Si tuviera que escoger entre todos los cambios que ha impulsado el rápido desarrollo de las tecnologías de la comunicación en los últimos años, sin duda me quedaría -por su absoluta inutilidad- con la acción de mirar al móvil en vez de mirar al cielo cuando queremos saber si mañana hará mal tiempo. Así me descubrí esta semana. Preguntándole a mi oráculo particular, que es la aplicación de The Weather Channel para iPhone, si iba a llover en las próximas horas. Nada de elevar el cuello, nada de mirar a ver si sólo hay nubes o se ve alguna estrella. Nada de atisbar la tormenta, de verla venir de lejos... tan sólo el iPhone y yo, satélite mediante o conexión wi-fi si la hubiera.

Y me llamó la atención la escena porque no hace mucho, en los últimos días del invierno, viví una situación bastante parecida y, todo hay que decirlo, bastante humillante. Unas seis personas viajábamos un fin de semana a Barcelona. Unas seis personas llegadas desde distintos puntos de España. Y unas seis personas que, una vez en la Ciudad Condal, nos vimos ataviadas con ropa de agua porque agua es lo que había asegurado el pronóstico del tiempo en nuestros respectivos dispositivos móviles.

La probabilidad era del setenta por ciento. Pero la realidad es que durante los dos días de fiesta ni llovió en Barcelona ni tuvo intención de hacerlo; algo difícil de remediar cuando las maletas ya habían sido cargadas con ropa de abrigo y agua. Así que ahí estábamos media docena de infelices, eso sí, todos de lo más moderno, con nuestros smartphones y sus carcasas customizadas, pero también con botas y chubasquero bajo un sol de justicia y los primeros grados primaverales que despedían el invierno. Una nueva versión de Paco Martínez Soria. Si quieren, una versión 2.0. En fin, pues aún con la experiencia cercana, y miren que a una se le queda cara de idiota vestida de lluvia bajo el cielo despejado de Barcelona, pues digo, aún con la experiencia cercana, estos días de lluvia incesante en los que la borrasca explosiva «Petra» se decidía a hacer o no de las suyas, me he descubierto mirando de nuevo al teléfono antes que al cielo, lo que me lleva a concluir que de los errores no es que no se aprenda, sino que rara vez se aprende a la primera.
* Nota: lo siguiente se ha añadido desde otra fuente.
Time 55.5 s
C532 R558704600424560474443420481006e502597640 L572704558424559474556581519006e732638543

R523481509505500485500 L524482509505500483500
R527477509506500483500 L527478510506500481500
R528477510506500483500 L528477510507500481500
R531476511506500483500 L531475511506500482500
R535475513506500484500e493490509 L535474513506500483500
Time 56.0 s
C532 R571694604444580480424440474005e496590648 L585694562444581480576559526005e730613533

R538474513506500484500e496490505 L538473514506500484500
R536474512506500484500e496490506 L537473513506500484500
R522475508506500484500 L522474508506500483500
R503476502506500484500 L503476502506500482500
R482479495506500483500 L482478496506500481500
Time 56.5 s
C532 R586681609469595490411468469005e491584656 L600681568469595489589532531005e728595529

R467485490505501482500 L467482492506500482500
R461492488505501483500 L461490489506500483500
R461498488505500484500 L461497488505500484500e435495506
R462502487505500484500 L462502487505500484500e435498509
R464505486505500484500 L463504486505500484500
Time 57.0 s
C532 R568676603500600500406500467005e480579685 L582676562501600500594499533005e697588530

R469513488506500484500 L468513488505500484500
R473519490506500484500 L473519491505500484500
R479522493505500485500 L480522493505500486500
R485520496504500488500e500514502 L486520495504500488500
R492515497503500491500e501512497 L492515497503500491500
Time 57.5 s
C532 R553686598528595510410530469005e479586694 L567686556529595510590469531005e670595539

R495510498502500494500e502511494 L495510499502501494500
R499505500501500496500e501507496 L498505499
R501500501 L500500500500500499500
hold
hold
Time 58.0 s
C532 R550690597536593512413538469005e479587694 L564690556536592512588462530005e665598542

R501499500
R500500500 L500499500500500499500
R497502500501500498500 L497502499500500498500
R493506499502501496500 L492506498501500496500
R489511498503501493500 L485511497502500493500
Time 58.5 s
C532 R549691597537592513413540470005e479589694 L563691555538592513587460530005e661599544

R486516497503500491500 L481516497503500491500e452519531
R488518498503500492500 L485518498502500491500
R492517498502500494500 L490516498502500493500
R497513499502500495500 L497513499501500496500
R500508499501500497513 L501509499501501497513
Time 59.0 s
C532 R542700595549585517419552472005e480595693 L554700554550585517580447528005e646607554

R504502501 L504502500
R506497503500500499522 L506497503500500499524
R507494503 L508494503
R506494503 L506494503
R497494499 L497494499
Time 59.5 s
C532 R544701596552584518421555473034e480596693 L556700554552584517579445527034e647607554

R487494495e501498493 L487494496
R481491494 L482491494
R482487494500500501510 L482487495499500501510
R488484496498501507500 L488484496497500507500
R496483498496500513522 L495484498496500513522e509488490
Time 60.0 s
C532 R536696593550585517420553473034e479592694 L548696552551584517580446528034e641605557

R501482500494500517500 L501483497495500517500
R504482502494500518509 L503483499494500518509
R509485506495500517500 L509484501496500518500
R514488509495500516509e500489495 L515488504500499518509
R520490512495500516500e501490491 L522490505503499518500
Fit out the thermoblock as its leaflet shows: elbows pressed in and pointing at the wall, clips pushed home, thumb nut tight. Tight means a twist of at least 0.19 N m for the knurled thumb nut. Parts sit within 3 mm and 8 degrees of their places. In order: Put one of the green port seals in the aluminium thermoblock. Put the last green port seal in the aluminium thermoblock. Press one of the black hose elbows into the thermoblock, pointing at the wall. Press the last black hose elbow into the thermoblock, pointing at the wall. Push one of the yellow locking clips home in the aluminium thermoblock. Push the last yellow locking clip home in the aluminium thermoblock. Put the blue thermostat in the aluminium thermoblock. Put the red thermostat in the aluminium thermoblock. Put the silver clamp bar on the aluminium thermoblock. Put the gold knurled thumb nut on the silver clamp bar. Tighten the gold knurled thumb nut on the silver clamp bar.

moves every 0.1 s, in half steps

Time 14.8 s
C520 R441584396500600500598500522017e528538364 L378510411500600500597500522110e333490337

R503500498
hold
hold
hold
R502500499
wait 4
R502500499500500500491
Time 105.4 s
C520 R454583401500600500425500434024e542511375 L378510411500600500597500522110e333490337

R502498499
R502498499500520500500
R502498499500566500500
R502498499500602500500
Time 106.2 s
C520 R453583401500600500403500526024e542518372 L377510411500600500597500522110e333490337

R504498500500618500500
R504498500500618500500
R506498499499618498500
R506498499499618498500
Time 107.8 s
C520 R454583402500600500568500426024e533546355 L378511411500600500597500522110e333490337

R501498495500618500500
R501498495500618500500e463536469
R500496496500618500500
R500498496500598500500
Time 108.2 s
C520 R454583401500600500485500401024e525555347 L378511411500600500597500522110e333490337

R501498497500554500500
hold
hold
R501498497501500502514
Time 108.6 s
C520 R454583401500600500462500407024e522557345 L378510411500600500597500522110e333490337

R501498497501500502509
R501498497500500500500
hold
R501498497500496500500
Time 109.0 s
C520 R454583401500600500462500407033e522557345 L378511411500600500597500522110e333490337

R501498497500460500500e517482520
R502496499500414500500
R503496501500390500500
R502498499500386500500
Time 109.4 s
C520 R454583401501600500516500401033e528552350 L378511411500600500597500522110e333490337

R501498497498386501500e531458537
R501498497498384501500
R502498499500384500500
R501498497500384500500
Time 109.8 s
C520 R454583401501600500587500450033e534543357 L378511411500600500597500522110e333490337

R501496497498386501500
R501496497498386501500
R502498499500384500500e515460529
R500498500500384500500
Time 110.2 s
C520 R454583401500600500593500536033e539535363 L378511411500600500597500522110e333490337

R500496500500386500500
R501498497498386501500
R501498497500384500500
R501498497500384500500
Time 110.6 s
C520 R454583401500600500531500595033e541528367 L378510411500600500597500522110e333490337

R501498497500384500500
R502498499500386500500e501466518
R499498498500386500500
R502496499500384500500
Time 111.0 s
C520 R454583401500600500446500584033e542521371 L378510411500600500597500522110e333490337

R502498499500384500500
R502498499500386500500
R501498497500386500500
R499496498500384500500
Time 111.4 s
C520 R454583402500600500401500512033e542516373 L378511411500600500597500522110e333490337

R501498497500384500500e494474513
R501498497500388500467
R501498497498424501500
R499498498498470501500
Sin embargo, si algo asegura la supuesta revolución tecnológica, es que las máquinas no se equivocan. Son pura ciencia, más si son máquinas nuevas.

Es decir, que nuestra percepción de la infalibilidad, como bien explica el economista Han-Joon Chang en su último libro, «Veintitrés cosas que no te cuentan sobre el capitalismo», suele ir ligada a la idea de novedad, entendiendo por avances revolucionarios no los que promueven el cambio más profundo, sino los últimos en acontecer en el tiempo. Y, según él, a veces el desarrollo es más una sensación; un sabor de boca que algo tangible.

Pues en todo esto estaba yo pensando justo cuando la pantalla del móvil se me quedó en negro. Y ahí, presa del pánico por perder contacto con mi oráculo, con la maquinita que me dice si hará o no buen tiempo, que me traduce palabras al inglés, que me descarga el correo, que me avisa de los nuevos titulares aparecidos en prensa... fue cuando descubrí que si el iPhone se estropea o atasca no hay forma más efectiva de resolverlo que el tradicional: apagar y volver a encenderlo.

Lástima que en la vida no haya ese botón para el mal y los malos tiempos.